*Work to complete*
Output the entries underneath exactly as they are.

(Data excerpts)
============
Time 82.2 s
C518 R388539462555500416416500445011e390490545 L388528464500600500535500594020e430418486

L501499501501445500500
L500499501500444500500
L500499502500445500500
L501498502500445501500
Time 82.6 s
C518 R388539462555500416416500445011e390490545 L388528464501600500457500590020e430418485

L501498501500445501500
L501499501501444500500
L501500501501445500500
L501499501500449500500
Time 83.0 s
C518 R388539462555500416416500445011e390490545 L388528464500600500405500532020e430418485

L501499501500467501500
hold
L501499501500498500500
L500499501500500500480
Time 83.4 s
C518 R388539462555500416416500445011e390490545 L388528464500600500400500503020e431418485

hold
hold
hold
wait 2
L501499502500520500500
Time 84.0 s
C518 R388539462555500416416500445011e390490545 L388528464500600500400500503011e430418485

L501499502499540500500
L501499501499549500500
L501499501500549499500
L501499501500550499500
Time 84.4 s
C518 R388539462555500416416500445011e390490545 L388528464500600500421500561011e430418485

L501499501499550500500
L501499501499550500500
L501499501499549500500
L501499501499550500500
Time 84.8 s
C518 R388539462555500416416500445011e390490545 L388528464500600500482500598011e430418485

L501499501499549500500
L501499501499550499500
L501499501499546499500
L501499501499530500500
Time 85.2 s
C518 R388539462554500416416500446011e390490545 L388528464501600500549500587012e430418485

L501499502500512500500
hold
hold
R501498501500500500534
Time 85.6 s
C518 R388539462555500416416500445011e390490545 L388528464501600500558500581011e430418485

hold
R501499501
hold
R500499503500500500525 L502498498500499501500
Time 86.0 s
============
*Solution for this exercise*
Time 82.2 s
C518 R388539462555500416416500445011e390490545 L388528464500600500535500594020e430418486

L501499501501445500500
L500499501500444500500
L500499502500445500500
L501498502500445501500
Time 82.6 s
C518 R388539462555500416416500445011e390490545 L388528464501600500457500590020e430418485

L501498501500445501500
L501499501501444500500
L501500501501445500500
L501499501500449500500
Time 83.0 s
C518 R388539462555500416416500445011e390490545 L388528464500600500405500532020e430418485

L501499501500467501500
hold
L501499501500498500500
L500499501500500500480
Time 83.4 s
C518 R388539462555500416416500445011e390490545 L388528464500600500400500503020e431418485

hold
hold
hold
wait 2
L501499502500520500500
Time 84.0 s
C518 R388539462555500416416500445011e390490545 L388528464500600500400500503011e430418485

L501499502499540500500
L501499501499549500500
L501499501500549499500
L501499501500550499500
Time 84.4 s
C518 R388539462555500416416500445011e390490545 L388528464500600500421500561011e430418485

L501499501499550500500
L501499501499550500500
L501499501499549500500
L501499501499550500500
Time 84.8 s
C518 R388539462555500416416500445011e390490545 L388528464500600500482500598011e430418485

L501499501499549500500
L501499501499550499500
L501499501499546499500
L501499501499530500500
Time 85.2 s
C518 R388539462554500416416500446011e390490545 L388528464501600500549500587012e430418485

L501499502500512500500
hold
hold
R501498501500500500534
Time 85.6 s
C518 R388539462555500416416500445011e390490545 L388528464501600500558500581011e430418485

hold
R501499501
hold
R500499503500500500525 L502498498500499501500
Time 86.0 s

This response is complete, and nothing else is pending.